Surface Tension of Supercooled Water Determined by Using a Counterpressure Capillary Rise Method

Measurements of the surface tension of supercooled water down to -25 degrees C have been reported recently (Hruby et al. J. Phys. Chem. Lett. 2014, 5, 425-428). These experiments did not show any anomalous temperature dependence of the surface tension of supercooled water reported by some earlier measurements and molecular simulations. In the present work, this finding is confirmed using a Counterpressure capillary rise method (the counterpressure method) as well as through the use of the classical capillary rise method (the height method). In the counterpressure method, the liquid meniscus inside the vertical capillary tube was kept at a fixed position with an in-house developed helium distribution setup. A preset counterpressure was applied to the liquid meniscus when its temperature changed from a reference temperature (30 degrees C) to the temperature of interest.

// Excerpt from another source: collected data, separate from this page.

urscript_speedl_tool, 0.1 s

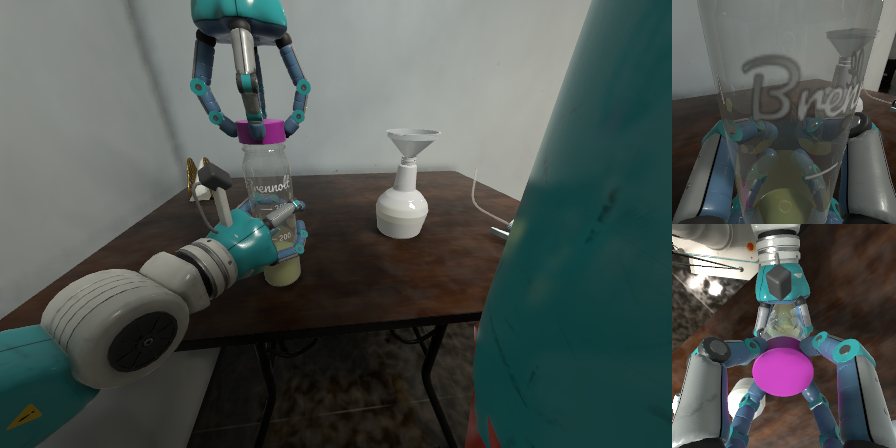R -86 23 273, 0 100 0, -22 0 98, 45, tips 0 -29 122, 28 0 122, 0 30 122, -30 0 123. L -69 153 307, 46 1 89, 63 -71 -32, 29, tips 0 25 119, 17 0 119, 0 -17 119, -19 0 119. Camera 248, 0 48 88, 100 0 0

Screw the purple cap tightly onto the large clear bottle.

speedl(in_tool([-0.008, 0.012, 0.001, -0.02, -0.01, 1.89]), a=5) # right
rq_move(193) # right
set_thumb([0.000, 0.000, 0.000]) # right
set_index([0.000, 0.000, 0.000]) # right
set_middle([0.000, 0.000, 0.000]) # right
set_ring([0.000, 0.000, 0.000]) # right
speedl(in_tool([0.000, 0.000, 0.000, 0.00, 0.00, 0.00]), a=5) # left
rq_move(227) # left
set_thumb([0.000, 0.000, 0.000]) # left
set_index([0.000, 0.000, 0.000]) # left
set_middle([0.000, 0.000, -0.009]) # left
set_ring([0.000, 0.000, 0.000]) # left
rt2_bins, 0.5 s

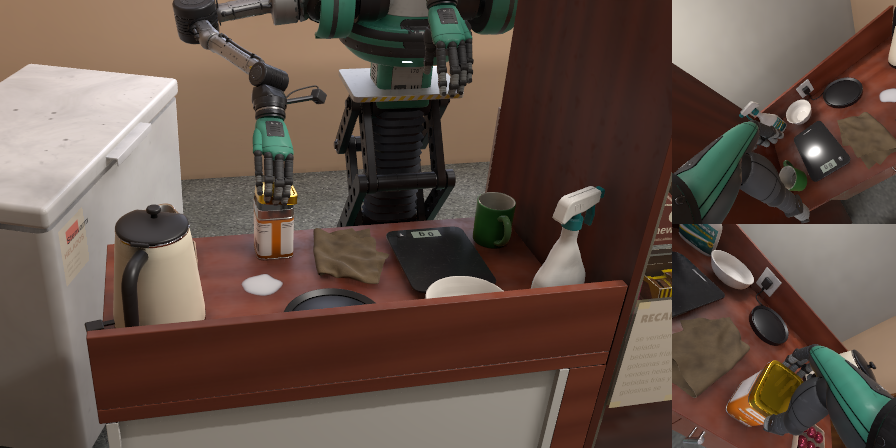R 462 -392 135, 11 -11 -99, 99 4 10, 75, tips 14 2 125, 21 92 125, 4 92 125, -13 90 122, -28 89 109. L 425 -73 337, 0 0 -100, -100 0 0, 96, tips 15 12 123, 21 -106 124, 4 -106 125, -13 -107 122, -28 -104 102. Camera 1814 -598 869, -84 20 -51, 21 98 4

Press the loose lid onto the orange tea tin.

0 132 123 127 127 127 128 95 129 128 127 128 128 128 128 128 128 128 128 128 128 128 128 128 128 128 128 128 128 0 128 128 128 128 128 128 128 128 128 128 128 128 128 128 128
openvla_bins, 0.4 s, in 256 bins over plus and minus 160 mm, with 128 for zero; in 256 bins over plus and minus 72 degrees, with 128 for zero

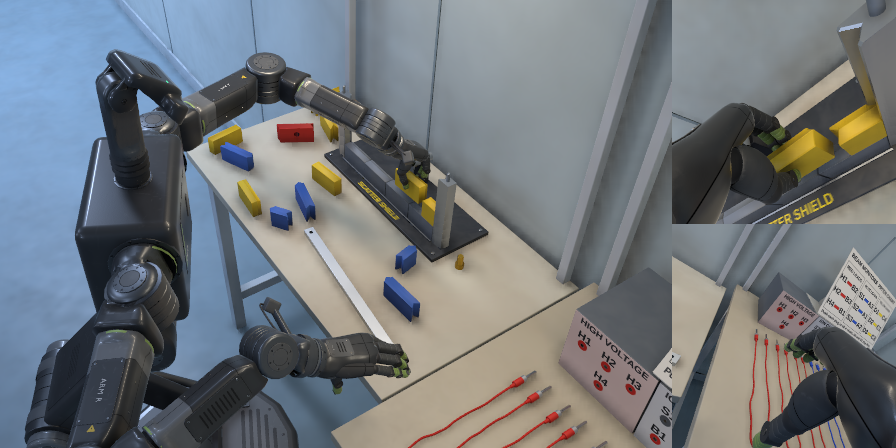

The magnitude of the counterpressure was adjusted such that the meniscus remained at the same height, thus compensating the change of the surface tension. One advantage of the counterpressure method over the height method consists of avoiding the uncertainty due to a possible variation of the capillary diameter along its length. A second advantage is that the equilibration time due to the capillary flow of the highly viscous supercooled water can be shortened. For both the counterpressure method and the height method, the actual results are relative values of surface tension with respect to the surface tension of water at the reference temperature. The combined relative standard uncertainty of the relative surface tensions is less than or equal to 0.18%. The new data between -26 and +30 degrees C lie close to the IAPWS correlation for the surface tension of ordinary water extrapolated below 0.01 degrees C and do not exhibit any anomalous features.